Two Kerala Medical Entrance 2007 Questions on Work and Energy

The following two questions appeared in Kerala Medical Entrance 2007 question paper which contained relatively simple questions:

(1) When a bullet is fired at a target, its velocity decreases by half after penetrating 30 cm in to it. The additional thickness it will penetrate before coming to rest is

(a) 30 cm (b) 40 cm (c) 10 cm (d) 50 cm (e) 20 cm

Questions similar to this one often find place in admission test question papers. This can be worked out using the work-energy principle or by using equations of one-dimensional motion. Let us use the work-energy principle:

Since the decrease in kinetic energy is equal to the work done against the retarding force in the target, we can write

½ m[v² – (v/2)²] = F×0.3, where ‘m’ is the mass of the bullet, ‘v’ is its initial velocity and F is the retarding force, which has to be assumed to be constant.

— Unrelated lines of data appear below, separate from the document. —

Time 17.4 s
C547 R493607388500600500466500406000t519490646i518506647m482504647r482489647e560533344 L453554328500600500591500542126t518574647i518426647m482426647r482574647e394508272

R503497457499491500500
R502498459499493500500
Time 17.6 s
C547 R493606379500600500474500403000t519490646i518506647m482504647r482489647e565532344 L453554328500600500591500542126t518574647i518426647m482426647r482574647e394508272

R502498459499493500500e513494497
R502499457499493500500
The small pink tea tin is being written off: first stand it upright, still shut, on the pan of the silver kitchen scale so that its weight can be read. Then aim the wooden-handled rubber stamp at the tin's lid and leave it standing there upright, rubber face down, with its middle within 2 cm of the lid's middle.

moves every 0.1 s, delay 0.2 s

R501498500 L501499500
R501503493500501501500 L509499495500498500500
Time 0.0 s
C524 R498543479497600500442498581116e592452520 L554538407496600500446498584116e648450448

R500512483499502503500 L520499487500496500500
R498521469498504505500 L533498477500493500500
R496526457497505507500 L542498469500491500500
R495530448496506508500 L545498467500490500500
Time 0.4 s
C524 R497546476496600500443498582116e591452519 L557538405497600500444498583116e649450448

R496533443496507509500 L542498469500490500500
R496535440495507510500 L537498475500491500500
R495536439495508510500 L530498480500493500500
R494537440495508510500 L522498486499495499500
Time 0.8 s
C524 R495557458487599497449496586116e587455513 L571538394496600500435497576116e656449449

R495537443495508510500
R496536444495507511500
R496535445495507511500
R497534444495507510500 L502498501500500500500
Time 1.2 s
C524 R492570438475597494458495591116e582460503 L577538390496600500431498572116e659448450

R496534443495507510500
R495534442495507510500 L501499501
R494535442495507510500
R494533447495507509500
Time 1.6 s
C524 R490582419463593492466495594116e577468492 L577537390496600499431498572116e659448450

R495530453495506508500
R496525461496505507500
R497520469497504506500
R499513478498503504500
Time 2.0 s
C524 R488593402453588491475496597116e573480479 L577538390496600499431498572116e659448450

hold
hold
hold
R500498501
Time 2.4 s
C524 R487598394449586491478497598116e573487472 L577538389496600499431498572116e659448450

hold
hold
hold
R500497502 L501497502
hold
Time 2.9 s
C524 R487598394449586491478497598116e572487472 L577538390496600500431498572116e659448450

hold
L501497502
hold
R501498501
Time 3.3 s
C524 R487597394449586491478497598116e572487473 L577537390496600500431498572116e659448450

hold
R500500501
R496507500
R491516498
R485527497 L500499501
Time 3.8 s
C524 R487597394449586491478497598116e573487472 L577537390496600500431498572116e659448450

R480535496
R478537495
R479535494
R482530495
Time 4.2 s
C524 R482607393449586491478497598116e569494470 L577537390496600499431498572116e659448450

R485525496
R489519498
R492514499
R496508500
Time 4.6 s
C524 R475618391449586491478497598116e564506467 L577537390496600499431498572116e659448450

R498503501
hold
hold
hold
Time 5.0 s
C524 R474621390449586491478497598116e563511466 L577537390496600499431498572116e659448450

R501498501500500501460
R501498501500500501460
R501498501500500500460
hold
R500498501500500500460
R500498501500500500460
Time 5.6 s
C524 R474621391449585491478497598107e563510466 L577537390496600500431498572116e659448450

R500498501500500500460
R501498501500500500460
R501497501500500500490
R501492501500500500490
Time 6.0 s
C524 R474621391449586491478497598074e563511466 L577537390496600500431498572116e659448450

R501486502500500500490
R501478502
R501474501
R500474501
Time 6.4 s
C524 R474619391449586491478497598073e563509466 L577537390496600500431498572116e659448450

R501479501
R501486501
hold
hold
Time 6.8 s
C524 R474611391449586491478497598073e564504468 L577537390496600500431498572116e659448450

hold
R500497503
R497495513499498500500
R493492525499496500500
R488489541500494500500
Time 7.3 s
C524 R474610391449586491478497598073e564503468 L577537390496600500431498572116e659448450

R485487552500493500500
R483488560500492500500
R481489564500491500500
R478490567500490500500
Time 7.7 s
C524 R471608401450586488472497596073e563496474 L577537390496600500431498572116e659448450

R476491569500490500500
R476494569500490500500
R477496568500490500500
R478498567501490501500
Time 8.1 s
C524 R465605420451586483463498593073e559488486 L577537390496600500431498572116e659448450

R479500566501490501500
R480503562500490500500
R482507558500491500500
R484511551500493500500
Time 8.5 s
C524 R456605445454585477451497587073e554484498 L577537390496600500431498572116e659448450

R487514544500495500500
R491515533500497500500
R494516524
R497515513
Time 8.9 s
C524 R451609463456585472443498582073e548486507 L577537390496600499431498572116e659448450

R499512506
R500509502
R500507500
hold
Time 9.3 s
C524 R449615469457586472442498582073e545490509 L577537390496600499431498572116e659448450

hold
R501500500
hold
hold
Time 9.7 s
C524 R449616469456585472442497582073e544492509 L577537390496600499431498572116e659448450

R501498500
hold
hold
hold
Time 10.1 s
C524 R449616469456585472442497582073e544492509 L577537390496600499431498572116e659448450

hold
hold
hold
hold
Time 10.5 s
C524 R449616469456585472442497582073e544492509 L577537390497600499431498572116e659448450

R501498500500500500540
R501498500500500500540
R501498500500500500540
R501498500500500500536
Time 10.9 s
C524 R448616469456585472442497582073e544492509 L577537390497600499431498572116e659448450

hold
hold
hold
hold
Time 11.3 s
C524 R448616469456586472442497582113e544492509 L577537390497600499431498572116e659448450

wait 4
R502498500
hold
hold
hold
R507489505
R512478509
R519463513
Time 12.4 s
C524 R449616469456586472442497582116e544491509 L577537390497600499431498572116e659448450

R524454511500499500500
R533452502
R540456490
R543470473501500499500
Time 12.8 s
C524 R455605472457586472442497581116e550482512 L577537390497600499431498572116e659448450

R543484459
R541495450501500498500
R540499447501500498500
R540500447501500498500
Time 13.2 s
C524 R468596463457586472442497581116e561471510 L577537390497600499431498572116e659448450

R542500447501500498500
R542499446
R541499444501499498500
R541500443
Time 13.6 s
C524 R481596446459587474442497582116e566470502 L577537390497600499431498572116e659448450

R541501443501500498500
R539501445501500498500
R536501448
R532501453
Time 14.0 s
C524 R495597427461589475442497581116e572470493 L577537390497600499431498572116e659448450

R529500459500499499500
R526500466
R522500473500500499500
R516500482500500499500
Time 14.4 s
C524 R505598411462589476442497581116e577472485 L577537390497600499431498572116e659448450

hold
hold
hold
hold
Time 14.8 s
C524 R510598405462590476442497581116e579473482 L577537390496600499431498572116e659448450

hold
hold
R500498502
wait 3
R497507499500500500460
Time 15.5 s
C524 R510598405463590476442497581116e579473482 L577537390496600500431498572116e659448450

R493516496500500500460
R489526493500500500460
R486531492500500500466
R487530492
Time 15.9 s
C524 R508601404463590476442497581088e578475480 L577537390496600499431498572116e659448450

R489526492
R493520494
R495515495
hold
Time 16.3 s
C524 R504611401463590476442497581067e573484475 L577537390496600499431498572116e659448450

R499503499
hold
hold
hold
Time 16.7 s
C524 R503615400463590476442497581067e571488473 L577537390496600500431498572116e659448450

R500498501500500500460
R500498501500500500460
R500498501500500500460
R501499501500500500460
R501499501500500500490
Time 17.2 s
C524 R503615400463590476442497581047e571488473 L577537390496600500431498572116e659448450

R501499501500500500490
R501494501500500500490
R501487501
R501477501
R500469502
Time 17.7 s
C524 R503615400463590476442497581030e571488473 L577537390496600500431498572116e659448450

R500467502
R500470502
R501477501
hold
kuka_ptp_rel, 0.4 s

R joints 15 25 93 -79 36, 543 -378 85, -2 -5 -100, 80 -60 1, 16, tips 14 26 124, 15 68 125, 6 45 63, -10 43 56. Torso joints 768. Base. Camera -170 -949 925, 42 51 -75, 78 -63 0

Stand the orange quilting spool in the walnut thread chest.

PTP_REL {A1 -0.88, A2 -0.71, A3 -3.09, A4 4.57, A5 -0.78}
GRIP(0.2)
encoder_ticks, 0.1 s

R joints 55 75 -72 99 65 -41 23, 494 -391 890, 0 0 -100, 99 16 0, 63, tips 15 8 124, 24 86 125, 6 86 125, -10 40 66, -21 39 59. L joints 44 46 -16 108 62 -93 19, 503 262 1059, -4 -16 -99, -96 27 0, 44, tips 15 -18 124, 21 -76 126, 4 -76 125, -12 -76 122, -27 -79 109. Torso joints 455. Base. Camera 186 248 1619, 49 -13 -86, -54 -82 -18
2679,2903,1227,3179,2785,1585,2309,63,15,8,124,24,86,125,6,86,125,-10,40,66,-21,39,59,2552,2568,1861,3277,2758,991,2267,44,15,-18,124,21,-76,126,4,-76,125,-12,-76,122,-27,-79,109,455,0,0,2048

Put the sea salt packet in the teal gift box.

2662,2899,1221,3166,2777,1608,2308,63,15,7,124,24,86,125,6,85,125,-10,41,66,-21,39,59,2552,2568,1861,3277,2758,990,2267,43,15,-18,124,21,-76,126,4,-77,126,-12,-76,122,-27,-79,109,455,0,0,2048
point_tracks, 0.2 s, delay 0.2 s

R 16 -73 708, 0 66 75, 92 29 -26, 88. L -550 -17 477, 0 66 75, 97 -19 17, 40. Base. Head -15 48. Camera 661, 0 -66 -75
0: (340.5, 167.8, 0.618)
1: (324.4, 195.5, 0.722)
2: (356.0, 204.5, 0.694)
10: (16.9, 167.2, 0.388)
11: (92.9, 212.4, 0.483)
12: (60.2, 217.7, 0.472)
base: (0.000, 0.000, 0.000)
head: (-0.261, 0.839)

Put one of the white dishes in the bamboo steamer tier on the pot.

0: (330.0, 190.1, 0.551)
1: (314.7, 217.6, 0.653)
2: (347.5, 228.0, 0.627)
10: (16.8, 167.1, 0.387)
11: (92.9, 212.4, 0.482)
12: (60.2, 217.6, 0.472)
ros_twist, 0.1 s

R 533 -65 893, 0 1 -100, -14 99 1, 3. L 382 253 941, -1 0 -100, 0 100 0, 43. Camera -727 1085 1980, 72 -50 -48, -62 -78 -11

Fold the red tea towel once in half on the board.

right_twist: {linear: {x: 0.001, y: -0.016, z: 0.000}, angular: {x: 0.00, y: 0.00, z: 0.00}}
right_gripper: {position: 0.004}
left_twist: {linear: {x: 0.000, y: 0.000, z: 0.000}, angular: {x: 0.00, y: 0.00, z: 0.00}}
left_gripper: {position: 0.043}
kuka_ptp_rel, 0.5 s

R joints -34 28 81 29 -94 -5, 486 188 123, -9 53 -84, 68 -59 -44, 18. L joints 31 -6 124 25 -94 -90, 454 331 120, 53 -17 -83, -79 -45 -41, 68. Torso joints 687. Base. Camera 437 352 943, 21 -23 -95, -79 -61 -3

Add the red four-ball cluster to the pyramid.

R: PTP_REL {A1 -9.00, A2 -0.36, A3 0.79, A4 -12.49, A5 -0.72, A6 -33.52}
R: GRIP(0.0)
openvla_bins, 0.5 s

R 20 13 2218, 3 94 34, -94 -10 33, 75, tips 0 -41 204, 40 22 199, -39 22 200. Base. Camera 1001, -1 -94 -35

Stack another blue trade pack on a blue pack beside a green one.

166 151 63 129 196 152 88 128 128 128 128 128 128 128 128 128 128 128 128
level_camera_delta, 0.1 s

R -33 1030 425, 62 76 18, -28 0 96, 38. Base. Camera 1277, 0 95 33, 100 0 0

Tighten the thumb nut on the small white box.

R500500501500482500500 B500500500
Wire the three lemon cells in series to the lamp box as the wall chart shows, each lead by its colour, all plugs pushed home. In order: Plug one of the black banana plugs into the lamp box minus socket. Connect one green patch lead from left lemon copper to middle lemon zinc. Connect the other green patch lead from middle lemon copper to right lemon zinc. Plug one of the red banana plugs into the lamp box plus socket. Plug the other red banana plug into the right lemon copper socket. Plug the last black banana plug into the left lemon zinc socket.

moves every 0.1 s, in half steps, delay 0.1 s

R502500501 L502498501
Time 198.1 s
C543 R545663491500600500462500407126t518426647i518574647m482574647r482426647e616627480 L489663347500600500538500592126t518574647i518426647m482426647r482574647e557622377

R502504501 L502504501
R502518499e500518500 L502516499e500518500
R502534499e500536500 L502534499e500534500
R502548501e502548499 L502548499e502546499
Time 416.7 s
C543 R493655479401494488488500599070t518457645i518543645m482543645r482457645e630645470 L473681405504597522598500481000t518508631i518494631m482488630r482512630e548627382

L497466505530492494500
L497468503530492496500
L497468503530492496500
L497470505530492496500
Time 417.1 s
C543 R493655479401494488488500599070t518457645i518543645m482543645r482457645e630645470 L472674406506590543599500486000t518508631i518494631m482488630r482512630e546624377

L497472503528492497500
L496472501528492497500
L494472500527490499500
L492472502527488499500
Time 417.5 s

If ‘s’ is the additional distance penetrated (for the velocity to decrease to zero from the value v/2),

½ m(v/2)² = Fs

Dividing the first equation by the second, 3 = 0.3/s, from which s = 0.1 m = 10 cm.

[ If you use the equation of uniformly retarded linear motion, v² = u² –2as where ‘u’ and ‘v’ are the initial and final velocities respectively and ‘a’ is the retardation, we have the two equations,

(u/2)² = u² – 2a×0.3 and

0 = (u/2)² – 2as

The first equation is 3u²/4 = 2a×0.3.

The second equation is u²/4 = 2as.

Dividing the first one by the second, 3 = 0.3/s from which s = 01 m = 10 cm].

(2) A body constrained to move in the Y-direction is subjected to a force F = 2i + 15j + 6k newton. The work done by this force in moving the body through a distance of 10 m along the Y-axis is

(a) 100 J (b) ) 150 J (c) ) 120 J (d) ) 200 J (e) 50 J

The work (W) done by a force F in producing a displacement S is given by the scalar product of the vectors F and S.

Therefore, W = F.S = (2i + 15j + 6k) . 10j = 150 J

[The displacement vector is 10j since it is along the Y-axis].

You may work this out also by arguing that the component of the force along the direction of displacement of 10 m is 15 newton so that the work done is 15×10 = 150 J.